3.) Mainland China is in a really, really good position.

Today China has a monopoly on trade, and Taiwan is a significant part of that monopoly (China represents 21% of Taiwan’s total trade; almost 30% if you include Hong Kong). Take, for example, this great graphic posted by Ian Bremmer on February 27, 2014 on Twitter:

Posted on Twitter by Ian Bremmer, 27 Feb 2014.

Posted on Twitter by Ian Bremmer, 27 Feb 2014.

China, clearly, has the upper hand in the region, leaving smaller economies like Taiwan little choice but to do their best to walk on economic eggshells. Not only does China have the economic leverage, they have the time to wait out Taiwan’s battling political parties and indecisive constituents, and the regional relationships to continue “alienating” Taiwan (to borrow a common phrase used in Taiwan to describe the one-sided Cross-strait relationship).

4.) This potential patience on the PRC’s part brings me to my last point–and one remaining question: Why does a territorial dispute, between two immensely different (some would argue unfairly matched) political foes,  matter except for reasons of principle? Taiwan, it is clear based upon my experience there, is  a democratic China. The culture is the same (nearly), the language is the same (nearly), the history is the same (nearly), but the political system is so different…So, I guess my final conclusion is that Taiwan and China are as similar as… North Korea and South Korea.
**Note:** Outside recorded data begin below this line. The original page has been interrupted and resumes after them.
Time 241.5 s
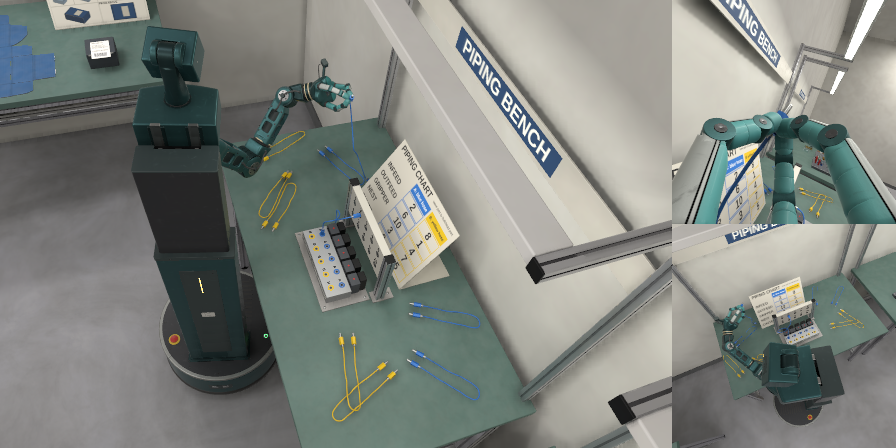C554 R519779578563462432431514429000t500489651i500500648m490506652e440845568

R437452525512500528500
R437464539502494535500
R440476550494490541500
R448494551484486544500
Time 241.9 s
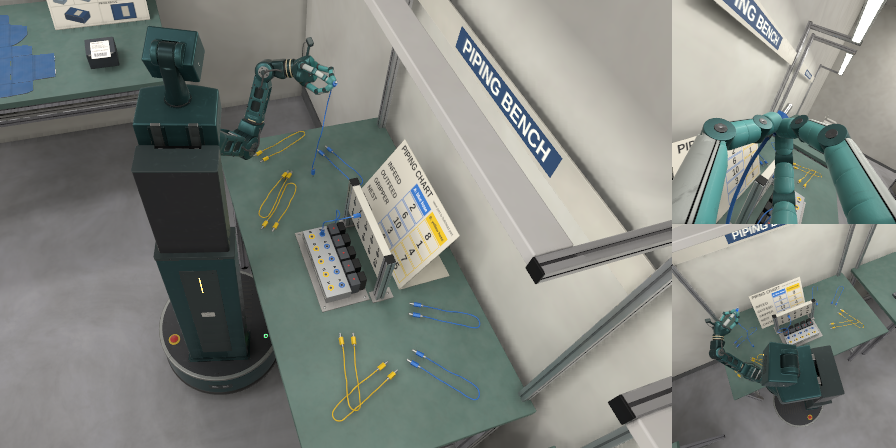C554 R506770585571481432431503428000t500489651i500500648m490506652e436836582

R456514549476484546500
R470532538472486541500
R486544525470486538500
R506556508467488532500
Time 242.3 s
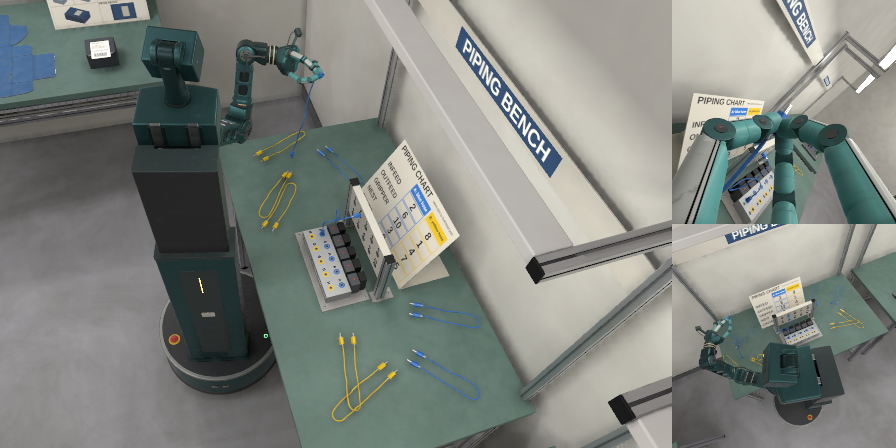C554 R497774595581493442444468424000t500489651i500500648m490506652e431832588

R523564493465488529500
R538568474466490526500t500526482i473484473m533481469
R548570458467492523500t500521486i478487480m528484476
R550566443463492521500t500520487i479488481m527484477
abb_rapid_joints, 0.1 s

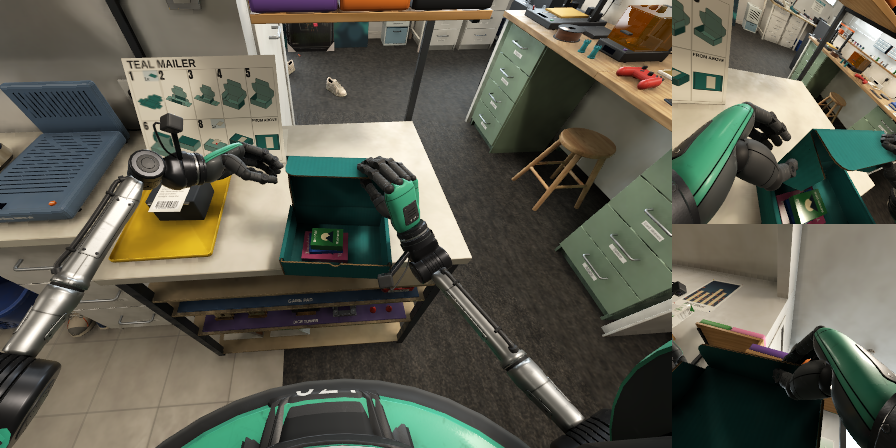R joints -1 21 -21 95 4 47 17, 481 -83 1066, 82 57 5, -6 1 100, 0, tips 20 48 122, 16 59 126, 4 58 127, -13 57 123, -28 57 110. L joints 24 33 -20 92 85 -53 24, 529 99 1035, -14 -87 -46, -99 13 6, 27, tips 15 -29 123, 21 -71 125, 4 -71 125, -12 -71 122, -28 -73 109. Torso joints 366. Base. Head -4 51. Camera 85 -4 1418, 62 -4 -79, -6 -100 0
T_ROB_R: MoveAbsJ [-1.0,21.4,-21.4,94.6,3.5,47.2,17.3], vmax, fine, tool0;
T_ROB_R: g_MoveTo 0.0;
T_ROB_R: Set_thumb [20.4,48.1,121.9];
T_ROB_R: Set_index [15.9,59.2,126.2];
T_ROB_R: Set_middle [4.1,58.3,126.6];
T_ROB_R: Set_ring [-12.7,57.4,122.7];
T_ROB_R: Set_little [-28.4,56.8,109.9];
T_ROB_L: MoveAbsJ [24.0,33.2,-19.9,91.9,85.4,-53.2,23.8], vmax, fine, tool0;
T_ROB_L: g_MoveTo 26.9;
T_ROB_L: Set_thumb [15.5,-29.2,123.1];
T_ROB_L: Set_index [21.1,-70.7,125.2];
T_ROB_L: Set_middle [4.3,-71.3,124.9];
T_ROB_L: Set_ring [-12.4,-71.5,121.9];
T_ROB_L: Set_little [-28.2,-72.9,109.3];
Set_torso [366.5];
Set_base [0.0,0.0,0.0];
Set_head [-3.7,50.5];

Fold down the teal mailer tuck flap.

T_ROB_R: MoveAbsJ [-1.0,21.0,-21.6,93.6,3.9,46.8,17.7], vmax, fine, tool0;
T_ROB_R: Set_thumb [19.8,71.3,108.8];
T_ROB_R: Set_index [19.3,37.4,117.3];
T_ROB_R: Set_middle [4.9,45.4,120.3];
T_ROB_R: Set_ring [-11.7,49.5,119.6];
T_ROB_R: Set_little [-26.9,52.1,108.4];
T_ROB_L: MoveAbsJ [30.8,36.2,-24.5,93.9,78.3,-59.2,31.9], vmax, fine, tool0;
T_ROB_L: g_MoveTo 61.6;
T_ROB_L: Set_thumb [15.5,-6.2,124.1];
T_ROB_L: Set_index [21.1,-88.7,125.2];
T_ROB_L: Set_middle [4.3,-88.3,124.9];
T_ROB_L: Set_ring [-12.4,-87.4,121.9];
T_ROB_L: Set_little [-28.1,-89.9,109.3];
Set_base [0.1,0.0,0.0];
Just kidding. My real conclusion is that I, as a person who has been educated in the politics of Mainland China, was unsure what to expect going to Taiwan but was confident I had a firm understanding of the cross-strait dynamics. And as a result my boat was seriously rocked. I may not have a stance on the cross-strait relationship now, but I certainly am more comfortable with the realization that cross-strait relations are much, much grayer than I originally thought.